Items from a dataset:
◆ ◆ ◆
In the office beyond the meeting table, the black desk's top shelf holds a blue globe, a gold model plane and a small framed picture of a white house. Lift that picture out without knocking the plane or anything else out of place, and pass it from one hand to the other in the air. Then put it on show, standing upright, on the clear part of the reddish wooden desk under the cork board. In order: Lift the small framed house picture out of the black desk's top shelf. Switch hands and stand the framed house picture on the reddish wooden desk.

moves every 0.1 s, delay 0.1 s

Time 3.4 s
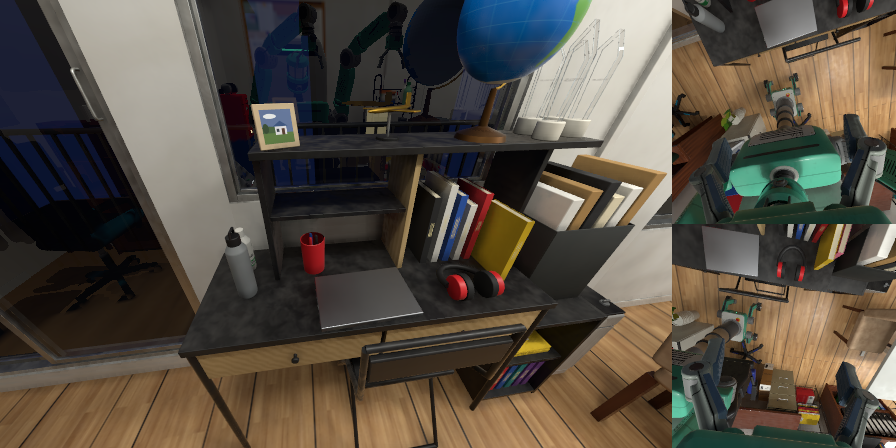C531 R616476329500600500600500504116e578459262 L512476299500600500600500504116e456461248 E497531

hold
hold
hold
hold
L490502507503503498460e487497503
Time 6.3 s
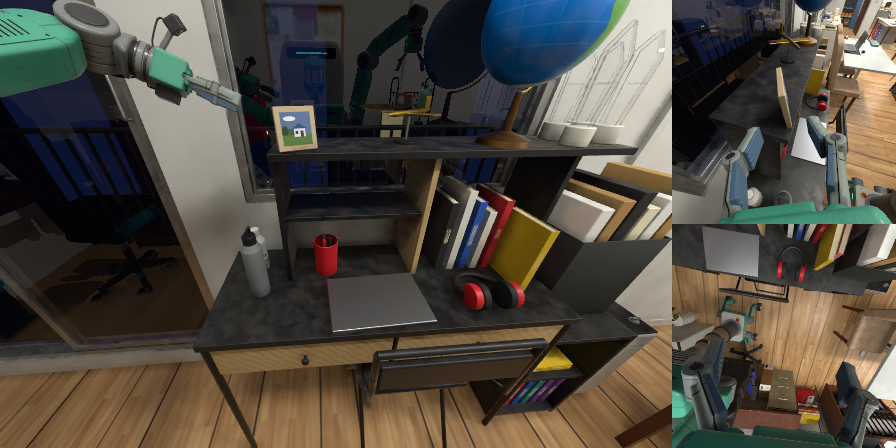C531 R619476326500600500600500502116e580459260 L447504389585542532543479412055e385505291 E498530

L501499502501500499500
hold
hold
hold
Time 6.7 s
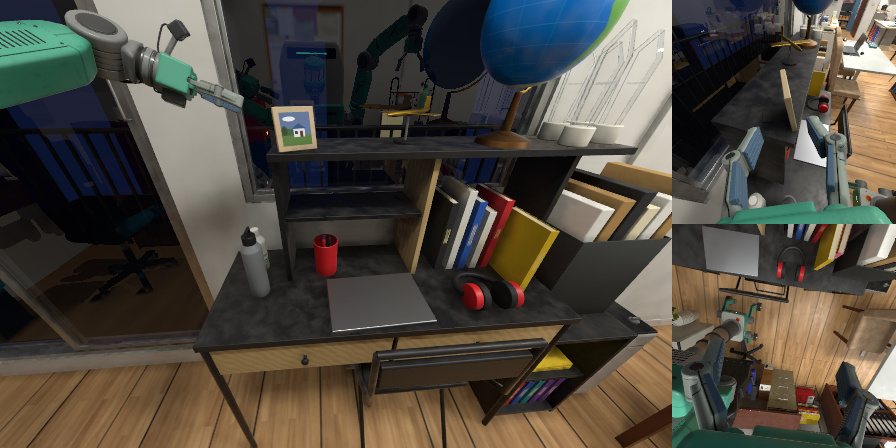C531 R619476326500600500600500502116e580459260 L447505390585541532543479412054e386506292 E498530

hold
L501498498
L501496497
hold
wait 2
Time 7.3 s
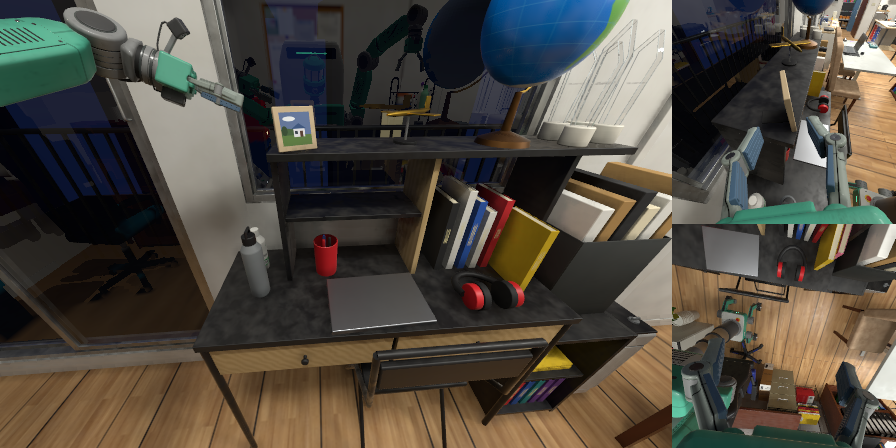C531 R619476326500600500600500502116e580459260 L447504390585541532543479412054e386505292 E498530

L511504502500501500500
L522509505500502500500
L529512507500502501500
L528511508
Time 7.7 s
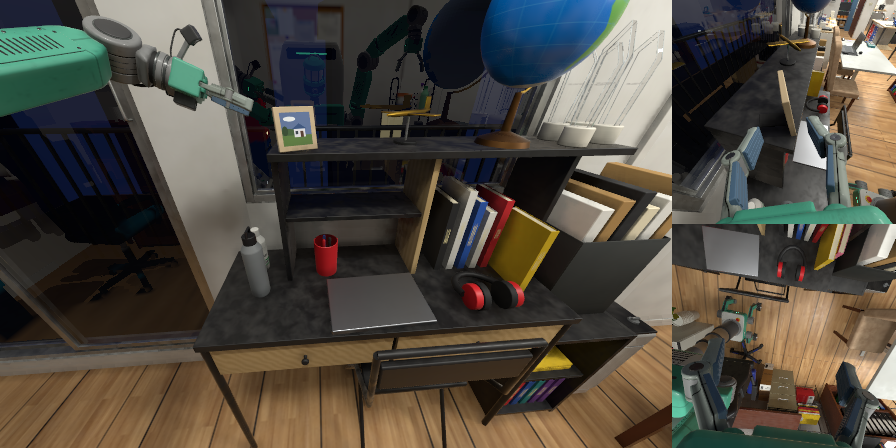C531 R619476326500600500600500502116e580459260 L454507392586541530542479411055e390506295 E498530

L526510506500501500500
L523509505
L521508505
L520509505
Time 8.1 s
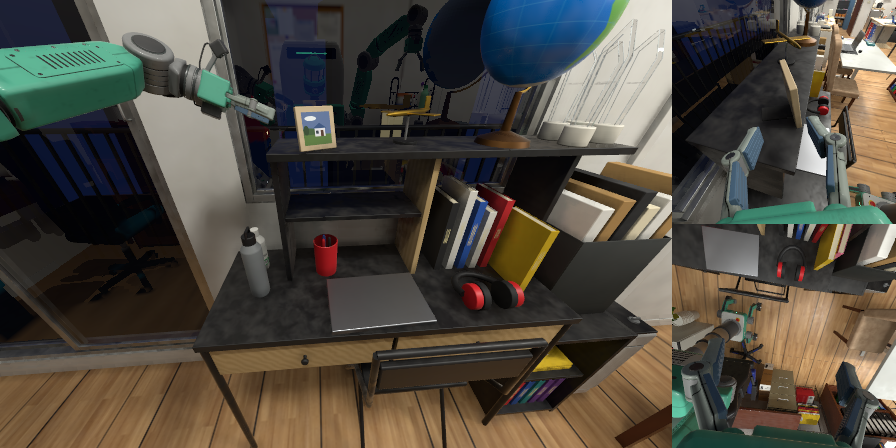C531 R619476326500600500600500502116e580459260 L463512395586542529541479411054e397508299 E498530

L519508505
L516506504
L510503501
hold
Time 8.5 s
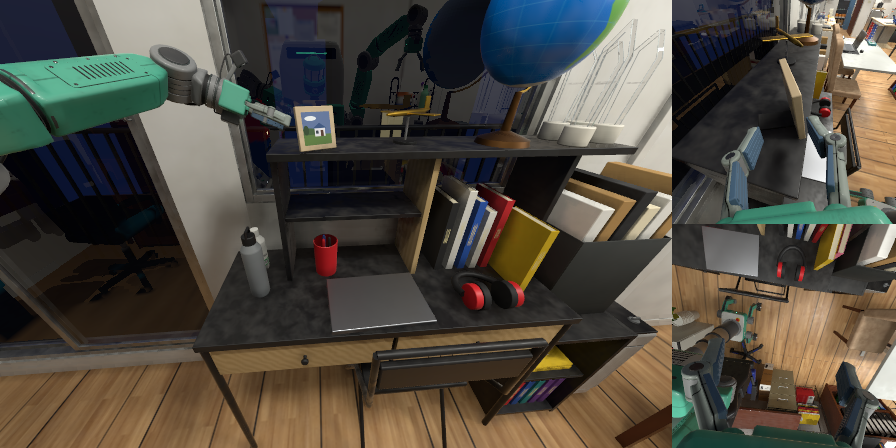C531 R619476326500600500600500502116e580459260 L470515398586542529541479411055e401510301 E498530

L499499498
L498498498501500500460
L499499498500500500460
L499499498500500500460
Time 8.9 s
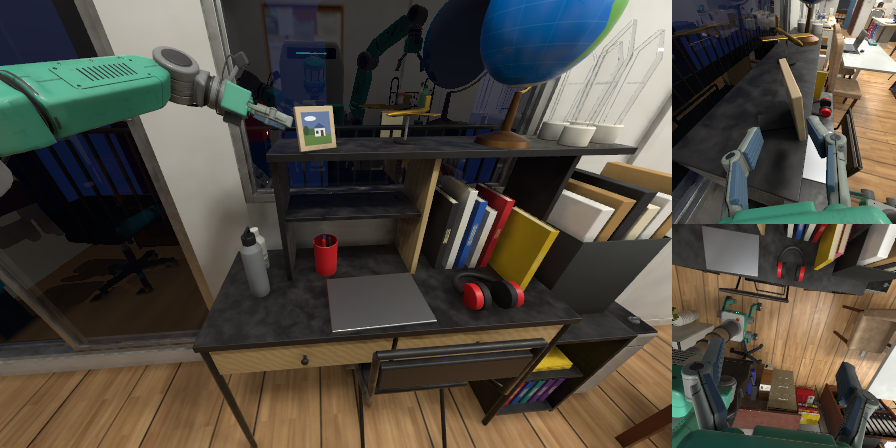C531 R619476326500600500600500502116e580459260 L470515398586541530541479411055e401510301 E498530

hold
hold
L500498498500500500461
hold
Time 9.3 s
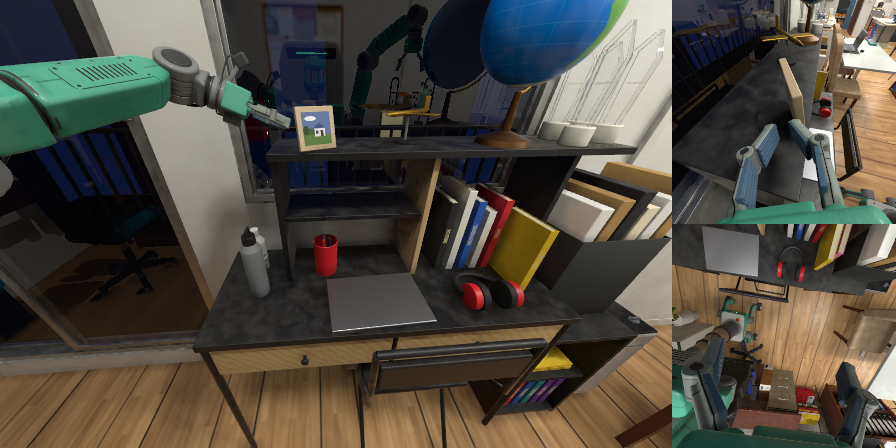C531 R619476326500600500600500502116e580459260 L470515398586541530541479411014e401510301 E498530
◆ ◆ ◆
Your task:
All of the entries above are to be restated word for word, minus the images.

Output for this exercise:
In the office beyond the meeting table, the black desk's top shelf holds a blue globe, a gold model plane and a small framed picture of a white house. Lift that picture out without knocking the plane or anything else out of place, and pass it from one hand to the other in the air. Then put it on show, standing upright, on the clear part of the reddish wooden desk under the cork board. In order: Lift the small framed house picture out of the black desk's top shelf. Switch hands and stand the framed house picture on the reddish wooden desk.

moves every 0.1 s, delay 0.1 s

Time 3.4 s
C531 R616476329500600500600500504116e578459262 L512476299500600500600500504116e456461248 E497531

hold
hold
hold
hold
L490502507503503498460e487497503
Time 6.3 s
C531 R619476326500600500600500502116e580459260 L447504389585542532543479412055e385505291 E498530

L501499502501500499500
hold
hold
hold
Time 6.7 s
C531 R619476326500600500600500502116e580459260 L447505390585541532543479412054e386506292 E498530

hold
L501498498
L501496497
hold
wait 2
Time 7.3 s
C531 R619476326500600500600500502116e580459260 L447504390585541532543479412054e386505292 E498530

L511504502500501500500
L522509505500502500500
L529512507500502501500
L528511508
Time 7.7 s
C531 R619476326500600500600500502116e580459260 L454507392586541530542479411055e390506295 E498530

L526510506500501500500
L523509505
L521508505
L520509505
Time 8.1 s
C531 R619476326500600500600500502116e580459260 L463512395586542529541479411054e397508299 E498530

L519508505
L516506504
L510503501
hold
Time 8.5 s
C531 R619476326500600500600500502116e580459260 L470515398586542529541479411055e401510301 E498530

L499499498
L498498498501500500460
L499499498500500500460
L499499498500500500460
Time 8.9 s
C531 R619476326500600500600500502116e580459260 L470515398586541530541479411055e401510301 E498530

hold
hold
L500498498500500500461
hold
Time 9.3 s
C531 R619476326500600500600500502116e580459260 L470515398586541530541479411014e401510301 E498530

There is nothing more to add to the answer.